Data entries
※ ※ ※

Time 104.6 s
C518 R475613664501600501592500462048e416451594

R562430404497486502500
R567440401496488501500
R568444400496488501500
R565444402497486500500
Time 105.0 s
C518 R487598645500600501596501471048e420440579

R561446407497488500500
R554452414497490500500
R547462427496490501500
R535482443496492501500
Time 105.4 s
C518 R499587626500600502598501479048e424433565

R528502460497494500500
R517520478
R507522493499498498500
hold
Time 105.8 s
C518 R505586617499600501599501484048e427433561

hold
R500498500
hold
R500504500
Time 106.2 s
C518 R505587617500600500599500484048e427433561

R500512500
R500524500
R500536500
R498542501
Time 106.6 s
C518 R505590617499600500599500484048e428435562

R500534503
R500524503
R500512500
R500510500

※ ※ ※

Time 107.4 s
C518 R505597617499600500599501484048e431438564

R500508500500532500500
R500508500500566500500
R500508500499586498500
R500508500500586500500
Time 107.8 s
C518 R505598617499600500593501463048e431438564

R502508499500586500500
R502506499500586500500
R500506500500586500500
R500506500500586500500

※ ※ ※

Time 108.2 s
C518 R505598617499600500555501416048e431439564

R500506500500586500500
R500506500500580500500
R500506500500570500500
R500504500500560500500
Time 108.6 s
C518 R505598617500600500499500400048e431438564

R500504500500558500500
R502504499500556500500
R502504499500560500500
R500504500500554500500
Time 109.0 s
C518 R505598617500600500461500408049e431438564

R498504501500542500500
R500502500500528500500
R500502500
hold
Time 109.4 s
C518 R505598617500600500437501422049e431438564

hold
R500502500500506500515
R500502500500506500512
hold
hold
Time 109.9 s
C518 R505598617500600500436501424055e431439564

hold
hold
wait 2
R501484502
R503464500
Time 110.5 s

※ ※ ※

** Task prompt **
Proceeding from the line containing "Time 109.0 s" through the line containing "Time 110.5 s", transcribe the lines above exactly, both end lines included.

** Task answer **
Time 109.0 s
C518 R505598617500600500461500408049e431438564

R498504501500542500500
R500502500500528500500
R500502500
hold
Time 109.4 s
C518 R505598617500600500437501422049e431438564

hold
R500502500500506500515
R500502500500506500512
hold
hold
Time 109.9 s
C518 R505598617500600500436501424055e431439564

hold
hold
wait 2
R501484502
R503464500
Time 110.5 s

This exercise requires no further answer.